Signed Malware: You Can Run, But You Can’t Hide

It’s been more than a year since McAfee became an Intel company, and the team and I have been privileged to be a part of designing and developing our DeepSAFE technology, as well as Deep Defender, the first available product that leverages this advancement. Recent threats in the news validate what we’ve been working on, and this blog serves an update to our followers.

Signed Malware Prevalence

Digitally signed malware has received a lot of media attention recently. Indeed more than 200,000 new and unique malware binaries discovered in 2012 have valid digital signatures.

Unique Malicious Binares Discovered With Valid Digital Signatures (cumulative starting Jan 2012)
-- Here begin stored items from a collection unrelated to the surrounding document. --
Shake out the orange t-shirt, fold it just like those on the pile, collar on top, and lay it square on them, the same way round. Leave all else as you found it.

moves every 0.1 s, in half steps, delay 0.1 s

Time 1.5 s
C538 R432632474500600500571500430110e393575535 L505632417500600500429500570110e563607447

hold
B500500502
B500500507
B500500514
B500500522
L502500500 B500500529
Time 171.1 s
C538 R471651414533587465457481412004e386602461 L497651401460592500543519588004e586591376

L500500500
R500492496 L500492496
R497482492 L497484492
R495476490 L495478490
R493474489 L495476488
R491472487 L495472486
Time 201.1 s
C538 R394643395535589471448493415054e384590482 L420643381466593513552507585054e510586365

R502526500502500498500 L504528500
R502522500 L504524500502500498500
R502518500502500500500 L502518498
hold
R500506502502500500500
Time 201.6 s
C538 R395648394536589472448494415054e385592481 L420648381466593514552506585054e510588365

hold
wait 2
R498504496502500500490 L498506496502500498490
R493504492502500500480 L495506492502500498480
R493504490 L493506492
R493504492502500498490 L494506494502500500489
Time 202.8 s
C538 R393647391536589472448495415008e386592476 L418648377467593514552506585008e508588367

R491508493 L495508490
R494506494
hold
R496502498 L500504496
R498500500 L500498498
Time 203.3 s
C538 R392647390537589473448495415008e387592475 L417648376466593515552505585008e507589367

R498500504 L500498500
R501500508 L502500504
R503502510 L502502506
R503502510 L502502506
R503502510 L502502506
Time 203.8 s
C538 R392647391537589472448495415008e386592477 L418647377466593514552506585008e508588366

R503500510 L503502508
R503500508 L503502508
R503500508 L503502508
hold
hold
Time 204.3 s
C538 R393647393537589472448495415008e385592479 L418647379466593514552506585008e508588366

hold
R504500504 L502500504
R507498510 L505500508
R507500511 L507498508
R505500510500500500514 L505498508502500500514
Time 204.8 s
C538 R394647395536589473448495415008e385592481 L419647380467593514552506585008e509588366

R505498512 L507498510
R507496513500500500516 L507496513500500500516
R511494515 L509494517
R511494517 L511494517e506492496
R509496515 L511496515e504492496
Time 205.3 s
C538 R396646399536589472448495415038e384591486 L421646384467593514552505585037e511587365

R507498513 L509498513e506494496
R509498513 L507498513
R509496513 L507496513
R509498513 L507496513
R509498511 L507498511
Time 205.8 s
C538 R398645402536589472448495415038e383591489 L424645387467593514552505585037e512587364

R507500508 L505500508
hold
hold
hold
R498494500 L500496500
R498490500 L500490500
Source: McAfee Labs Sample Database

Why Sign?

Attackers sign malware in an attempt to trick users and admins into trusting the file, but also in an effort to evade detection by security software and circumvent system policies. Much of this malware is signed with stolen certificates, while other binaries are self-signed or “test signed.” Test signing is sometimes used as part of a social engineering attack.

Which signature is real?

Answer: They’re both real and valid certificates, but one is test signed.

Test Signing

Test signing is particularly useful to attackers on 64-bit Windows, on which Microsoft enforces driver signing. By default such drivers will not load. However, Microsoft provides developers with the means of disabling this policy, and malware authors have learned to do the same. Rootkits on 64-bit Windows–such as Necurs used by Banker, Advanced PC Shield 2012, and Cridex–use this approach to compromise the operating system. To combat this, Deep Defender Version 1.0.1 blocks test-signed drivers by default, while allowing ePO administrators to selectively exclude in-house kernel driver developer’s systems as necessary.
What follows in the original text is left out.